El dato más alarmante del informe no es solo la caída de la producción, sino el uso de la capacidad instalada. Según ADIMRA, las fábricas metalúrgicas están operando en niveles mínimos, lo que significa que gran parte de la maquinaria nacional está juntando polvo.

Este escenario es el caldo de cultivo para lo que ya estamos viendo en el Conurbano y el resto del país: despidos masivos. El cierre de la planta de FATE en San Fernando, con más de 900 cesanteados, es la punta del iceberg de un sector privado que ya perdió cerca de 290.000 puestos de trabajo formales desde la llegada del libertarismo al poder.

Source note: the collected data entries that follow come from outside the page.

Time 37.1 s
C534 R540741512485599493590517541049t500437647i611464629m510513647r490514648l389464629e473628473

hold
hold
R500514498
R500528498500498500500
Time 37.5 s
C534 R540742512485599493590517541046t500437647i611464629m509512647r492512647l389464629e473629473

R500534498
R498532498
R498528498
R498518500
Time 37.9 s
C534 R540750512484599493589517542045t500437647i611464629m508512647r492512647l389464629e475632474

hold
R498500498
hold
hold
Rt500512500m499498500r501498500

Desde la cámara empresaria advierten que la situación es crítica por tres frentes que atacan simultáneamente. El derrumbe del mercado interno con salarios pulverizados. La demanda de productos metalúrgicos (desde autopartes hasta electrodomésticos) desapareció. Las Importaciones sin control que generan una competencia desleal con productos extranjeros. y por esto destruye el valor agregado nacional. Por último la Incertidumbre operativa. El aumento de tarifas de energía y logística termina de asfixiar los márgenes de ganancia de las pequeñas y medianas empresas.

    Bajo la gestión de Milei, ya se contabiliza el cierre de unas 22.000 empresas. La metalurgia, históricamente el motor del empleo industrial en Argentina, hoy sufre el rigor de un modelo que parece priorizar la especulación financiera por sobre la producción de valor.

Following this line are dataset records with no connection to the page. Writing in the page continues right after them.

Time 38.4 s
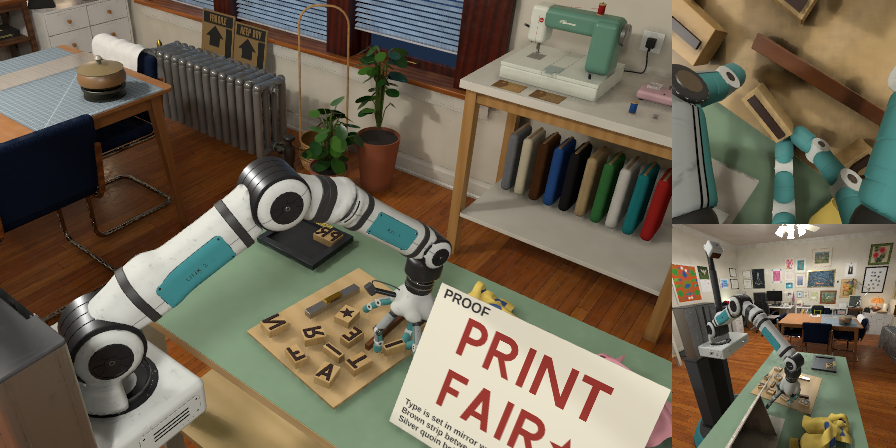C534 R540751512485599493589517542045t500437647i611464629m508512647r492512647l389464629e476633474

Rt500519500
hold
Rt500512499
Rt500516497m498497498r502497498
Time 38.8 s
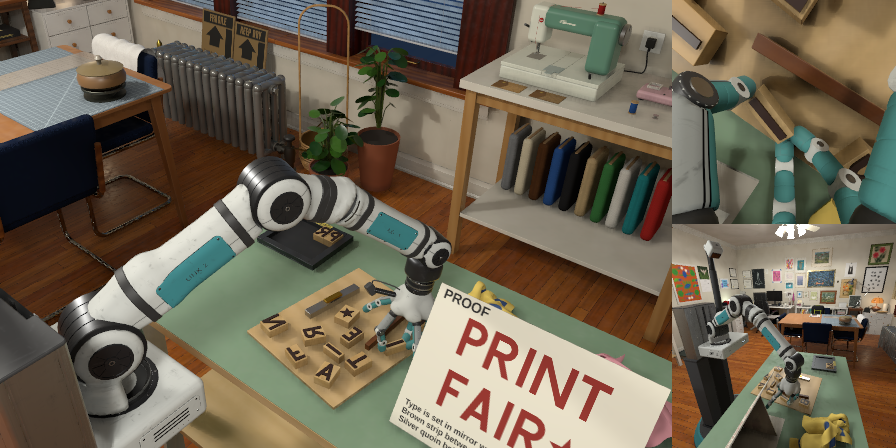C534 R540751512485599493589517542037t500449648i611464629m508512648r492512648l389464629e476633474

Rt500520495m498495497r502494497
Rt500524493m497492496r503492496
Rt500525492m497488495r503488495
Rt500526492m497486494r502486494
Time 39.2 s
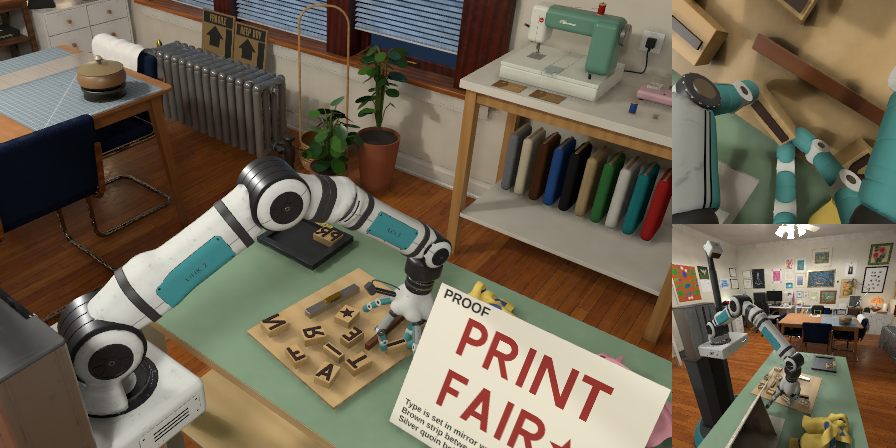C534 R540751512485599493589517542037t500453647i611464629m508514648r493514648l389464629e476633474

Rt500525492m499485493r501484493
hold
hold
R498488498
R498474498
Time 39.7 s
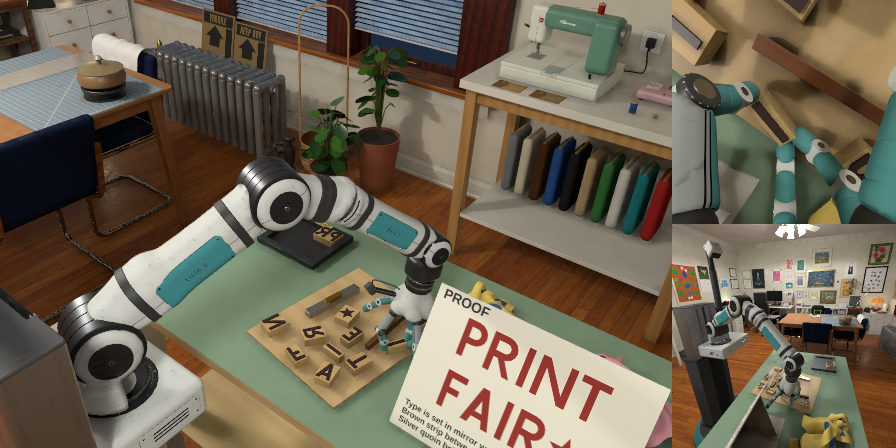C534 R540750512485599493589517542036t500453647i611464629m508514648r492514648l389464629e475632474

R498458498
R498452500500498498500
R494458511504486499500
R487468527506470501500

    Para los trabajadores del sector, el panorama es de angustia. Detrás del 6,2% de caída que informa ADIMRA hay familias que pierden sus ingresos y talleres que bajan la persiana tras décadas de trabajo. La «motosierra» de la que hace gala el Ejecutivo nacional terminó siendo, en realidad, un golpe de gracia al corazón de la industria argentina.